I have been rather tired today, in fact I have slept a lot so haven't managed to do much at all. My knee has been particularly sore again so have had to rest it. I have to go to the hospital twice the week after for Hydro and a follow up appointment with Sally about my finger splints. Woo that means I get to have dinner at the hospital restaurant on the Friday before Hydro :D I love it! 

You may also have noticed that I have been posting more in my group, as I am wanting to feel closer to my followers and treat it like a proper diary for any random thoughts or questions etc. I hope you don't mind and can keep up with all of my different places, just like technology, we have to somehow try to keep up, ha ha! Don't worry, I won't go too fast ahead. You all know that I prefer to do things at my own pace and I'm sure you do too.

Keep smiling! xxx

Ps. There's me on here, 

there's me on 'Little Miss DinkyKt's Video Diary - Ehlers-Danlos Syndrome' on Facebook,

 on Twitter I'm @DinkyKt 

and now on 'Dinkykt's EDS Diaries' on Facebook. 

Listen to your body.

Dear Diary,

Sorry I haven't wrote to you for a few days. I have just been taking a bit of time out to myself at home with my family. Last week, I felt unwell and was in some pain. You would like to know that I feel a lot better this week. It's just nature ha ha! 

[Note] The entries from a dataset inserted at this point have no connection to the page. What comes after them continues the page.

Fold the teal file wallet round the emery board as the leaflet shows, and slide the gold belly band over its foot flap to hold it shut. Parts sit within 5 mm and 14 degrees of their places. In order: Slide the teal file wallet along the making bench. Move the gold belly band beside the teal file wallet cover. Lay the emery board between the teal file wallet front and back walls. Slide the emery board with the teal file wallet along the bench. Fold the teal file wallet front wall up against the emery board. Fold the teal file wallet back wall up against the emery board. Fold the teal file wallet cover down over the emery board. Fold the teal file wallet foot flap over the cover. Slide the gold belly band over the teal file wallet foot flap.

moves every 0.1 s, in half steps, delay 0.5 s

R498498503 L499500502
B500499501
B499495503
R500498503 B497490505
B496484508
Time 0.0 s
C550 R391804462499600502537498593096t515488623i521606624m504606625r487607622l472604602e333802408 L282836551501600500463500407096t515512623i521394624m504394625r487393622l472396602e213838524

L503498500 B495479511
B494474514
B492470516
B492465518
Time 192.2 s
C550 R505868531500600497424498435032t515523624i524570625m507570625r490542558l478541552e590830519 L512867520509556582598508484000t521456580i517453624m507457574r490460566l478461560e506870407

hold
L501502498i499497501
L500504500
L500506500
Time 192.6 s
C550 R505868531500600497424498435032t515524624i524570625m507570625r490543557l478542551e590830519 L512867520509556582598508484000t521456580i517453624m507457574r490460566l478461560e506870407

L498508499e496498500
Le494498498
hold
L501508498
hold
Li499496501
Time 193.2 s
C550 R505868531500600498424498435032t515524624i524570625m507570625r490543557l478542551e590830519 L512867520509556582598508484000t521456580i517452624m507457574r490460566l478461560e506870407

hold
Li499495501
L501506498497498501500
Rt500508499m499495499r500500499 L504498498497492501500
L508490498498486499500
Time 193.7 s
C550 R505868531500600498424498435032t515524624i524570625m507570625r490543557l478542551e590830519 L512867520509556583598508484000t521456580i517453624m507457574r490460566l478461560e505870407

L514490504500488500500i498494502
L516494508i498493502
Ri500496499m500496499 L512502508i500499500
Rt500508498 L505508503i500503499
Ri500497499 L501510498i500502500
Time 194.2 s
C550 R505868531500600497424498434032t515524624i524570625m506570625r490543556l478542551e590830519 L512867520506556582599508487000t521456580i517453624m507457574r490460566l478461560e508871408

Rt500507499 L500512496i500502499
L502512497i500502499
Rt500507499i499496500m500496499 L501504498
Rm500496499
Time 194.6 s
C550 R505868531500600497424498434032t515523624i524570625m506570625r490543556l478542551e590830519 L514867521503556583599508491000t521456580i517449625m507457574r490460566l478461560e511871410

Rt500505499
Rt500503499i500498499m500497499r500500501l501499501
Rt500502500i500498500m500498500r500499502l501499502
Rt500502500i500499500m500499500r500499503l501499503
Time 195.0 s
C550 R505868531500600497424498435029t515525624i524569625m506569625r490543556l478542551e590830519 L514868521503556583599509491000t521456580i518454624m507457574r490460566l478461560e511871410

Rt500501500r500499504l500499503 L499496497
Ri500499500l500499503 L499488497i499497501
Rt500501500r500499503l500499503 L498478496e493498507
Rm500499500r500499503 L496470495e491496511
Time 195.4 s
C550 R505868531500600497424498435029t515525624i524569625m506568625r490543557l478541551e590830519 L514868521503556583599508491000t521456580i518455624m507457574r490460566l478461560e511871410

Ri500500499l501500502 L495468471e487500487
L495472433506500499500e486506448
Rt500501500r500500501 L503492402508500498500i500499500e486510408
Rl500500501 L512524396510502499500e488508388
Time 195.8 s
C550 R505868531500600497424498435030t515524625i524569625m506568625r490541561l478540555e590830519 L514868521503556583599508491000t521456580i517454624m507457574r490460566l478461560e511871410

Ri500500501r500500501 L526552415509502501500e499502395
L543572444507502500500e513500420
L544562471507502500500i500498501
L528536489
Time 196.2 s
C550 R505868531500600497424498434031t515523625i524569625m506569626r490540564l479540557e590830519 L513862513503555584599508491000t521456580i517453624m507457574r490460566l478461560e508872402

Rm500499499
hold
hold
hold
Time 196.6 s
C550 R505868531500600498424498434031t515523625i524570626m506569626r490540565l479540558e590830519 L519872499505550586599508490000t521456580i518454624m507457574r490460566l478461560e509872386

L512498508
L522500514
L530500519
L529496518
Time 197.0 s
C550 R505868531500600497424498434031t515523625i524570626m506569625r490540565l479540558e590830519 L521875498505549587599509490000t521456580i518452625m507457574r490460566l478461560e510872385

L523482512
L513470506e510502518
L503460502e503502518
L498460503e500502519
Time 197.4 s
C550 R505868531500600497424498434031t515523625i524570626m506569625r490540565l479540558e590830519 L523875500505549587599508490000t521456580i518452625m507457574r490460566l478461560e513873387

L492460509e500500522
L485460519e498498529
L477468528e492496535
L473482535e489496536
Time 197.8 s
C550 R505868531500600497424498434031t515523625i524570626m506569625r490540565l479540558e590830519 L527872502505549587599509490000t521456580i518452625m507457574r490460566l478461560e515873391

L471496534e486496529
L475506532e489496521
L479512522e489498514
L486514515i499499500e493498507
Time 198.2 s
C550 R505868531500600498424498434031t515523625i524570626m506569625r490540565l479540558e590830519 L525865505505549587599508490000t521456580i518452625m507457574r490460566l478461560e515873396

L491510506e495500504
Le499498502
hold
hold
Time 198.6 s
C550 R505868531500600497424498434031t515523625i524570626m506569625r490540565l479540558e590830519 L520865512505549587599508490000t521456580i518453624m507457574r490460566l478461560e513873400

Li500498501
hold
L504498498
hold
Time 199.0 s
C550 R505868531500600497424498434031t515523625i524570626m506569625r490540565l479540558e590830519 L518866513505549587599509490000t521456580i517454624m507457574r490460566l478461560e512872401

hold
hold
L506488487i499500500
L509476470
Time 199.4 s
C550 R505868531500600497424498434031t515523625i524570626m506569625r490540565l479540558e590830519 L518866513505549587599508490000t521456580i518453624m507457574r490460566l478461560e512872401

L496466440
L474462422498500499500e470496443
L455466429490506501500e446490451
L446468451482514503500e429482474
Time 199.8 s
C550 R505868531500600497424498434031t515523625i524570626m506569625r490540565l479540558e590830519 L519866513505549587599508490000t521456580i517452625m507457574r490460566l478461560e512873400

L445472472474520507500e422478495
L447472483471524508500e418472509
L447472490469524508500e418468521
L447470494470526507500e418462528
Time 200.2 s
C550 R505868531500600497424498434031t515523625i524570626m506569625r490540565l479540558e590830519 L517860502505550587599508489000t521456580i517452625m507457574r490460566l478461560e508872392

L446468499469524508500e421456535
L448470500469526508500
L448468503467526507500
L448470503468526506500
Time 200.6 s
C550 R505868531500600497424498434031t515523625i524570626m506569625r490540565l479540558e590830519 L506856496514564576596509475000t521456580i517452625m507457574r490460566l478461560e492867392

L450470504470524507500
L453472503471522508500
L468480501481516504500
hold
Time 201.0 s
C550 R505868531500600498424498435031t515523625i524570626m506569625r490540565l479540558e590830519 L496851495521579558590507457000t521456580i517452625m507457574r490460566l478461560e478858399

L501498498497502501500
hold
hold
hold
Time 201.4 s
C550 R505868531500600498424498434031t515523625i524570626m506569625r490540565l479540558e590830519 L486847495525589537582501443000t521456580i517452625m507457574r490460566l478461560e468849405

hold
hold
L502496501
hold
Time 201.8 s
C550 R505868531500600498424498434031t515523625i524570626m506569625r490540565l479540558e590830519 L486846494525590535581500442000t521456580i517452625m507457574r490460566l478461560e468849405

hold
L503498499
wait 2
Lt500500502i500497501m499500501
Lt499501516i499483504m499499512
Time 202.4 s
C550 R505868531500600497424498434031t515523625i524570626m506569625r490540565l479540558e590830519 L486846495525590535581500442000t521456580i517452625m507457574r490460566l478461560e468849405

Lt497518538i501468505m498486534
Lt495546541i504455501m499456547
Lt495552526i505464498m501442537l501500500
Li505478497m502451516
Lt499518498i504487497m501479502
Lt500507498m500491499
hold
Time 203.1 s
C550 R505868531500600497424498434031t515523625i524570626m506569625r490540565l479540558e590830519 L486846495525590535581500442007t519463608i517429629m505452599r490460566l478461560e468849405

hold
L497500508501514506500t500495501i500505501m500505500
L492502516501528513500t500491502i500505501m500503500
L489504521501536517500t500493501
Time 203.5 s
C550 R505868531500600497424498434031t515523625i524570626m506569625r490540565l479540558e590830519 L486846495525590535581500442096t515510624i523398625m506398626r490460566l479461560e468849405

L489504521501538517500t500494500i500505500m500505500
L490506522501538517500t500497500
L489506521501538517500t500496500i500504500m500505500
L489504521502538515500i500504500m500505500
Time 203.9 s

Today I have mostly slept, I've realised that I can go out and do something for a day or two then it tires me out completely. This cold weather doesn't help either. It is funny how you notice a pattern but it's good because you see how your body copes and works. It is important to listen to your body. 

Over the last few days, I have noticed that I've been getting more pain in my right shoulder again. It seems to flare up every now and then. It compensates for me not being able to use my left had as well as it being my good arm. I use it to bounce myself up when I fall into the wall. The weather and over-use aggravates the arthritis so I have to remember to go easy with it. 

This week, I have been looking at venues for my fundraising event and hopefully tomorrow, I will make my decision. 

Anyway, I'm off now so keep smiling and take care. xxx

A rare relaxed day :-)

Dear Diary,

I think today has been alright, taking it easy and not feel so down. I would defo put that down to the continued support I'm receiving for my raising awareness of EDS. It has given me the strength to keep on bring determined to raise as much as I can for this condition and the charity. 

I have even managed to gain support from my local MP, who is happy with what I am doing and thinks my diary is very good idea. 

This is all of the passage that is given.